The eruption of wisdom teeth is a rite of passage for young adults. In many cases, wisdom teeth (also known as third molars) are able to fully erupt without causing any issues. Other times, they become trapped beneath the jaw, or impacted. Here’s what you need to know about impacted wisdom teeth.
Understanding Impacted Wisdom Teeth
Impacted wisdom teeth can be either fully impacted or partially impacted. A fully impacted wisdom tooth is angled in such a way that it is completely trapped below the gumline. Partially impacted wisdom teeth erupt partially through the gums, while a portion of the tooth remains trapped in the jaw.
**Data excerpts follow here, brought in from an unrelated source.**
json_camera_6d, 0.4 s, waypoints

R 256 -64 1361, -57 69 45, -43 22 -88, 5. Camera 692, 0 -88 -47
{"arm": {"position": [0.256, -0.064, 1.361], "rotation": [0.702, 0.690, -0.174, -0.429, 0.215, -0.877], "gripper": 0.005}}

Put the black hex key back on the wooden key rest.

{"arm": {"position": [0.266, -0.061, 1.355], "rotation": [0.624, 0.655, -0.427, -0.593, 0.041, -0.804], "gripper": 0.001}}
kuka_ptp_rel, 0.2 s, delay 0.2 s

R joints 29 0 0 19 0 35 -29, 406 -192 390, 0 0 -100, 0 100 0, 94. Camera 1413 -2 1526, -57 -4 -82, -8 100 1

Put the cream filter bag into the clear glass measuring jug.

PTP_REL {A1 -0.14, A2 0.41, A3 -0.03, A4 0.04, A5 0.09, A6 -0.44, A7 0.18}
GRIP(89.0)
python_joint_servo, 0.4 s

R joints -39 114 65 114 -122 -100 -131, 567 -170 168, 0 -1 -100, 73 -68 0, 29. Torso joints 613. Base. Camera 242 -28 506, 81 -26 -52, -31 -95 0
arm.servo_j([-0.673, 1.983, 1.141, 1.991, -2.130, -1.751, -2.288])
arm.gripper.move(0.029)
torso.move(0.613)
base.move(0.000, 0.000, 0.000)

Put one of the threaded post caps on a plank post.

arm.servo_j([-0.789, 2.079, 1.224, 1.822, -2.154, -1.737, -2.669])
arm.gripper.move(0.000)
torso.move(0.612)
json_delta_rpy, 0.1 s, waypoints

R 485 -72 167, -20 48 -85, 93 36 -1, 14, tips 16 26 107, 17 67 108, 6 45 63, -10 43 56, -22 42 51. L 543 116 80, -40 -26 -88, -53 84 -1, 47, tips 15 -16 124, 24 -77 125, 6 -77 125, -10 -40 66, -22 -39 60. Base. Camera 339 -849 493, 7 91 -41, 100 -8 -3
A wisdom tooth is typically impacted because there isn’t enough room for it to erupt or because it grows in at an angle. Some scientists believe that wisdom teeth are meant to erupt in the late teens to replace molars worn down by primitive diets; because our diets have since changed, we don’t lose teeth to wear and tear like our ancestors did, and we no longer have adequate space to accommodate wisdom teeth.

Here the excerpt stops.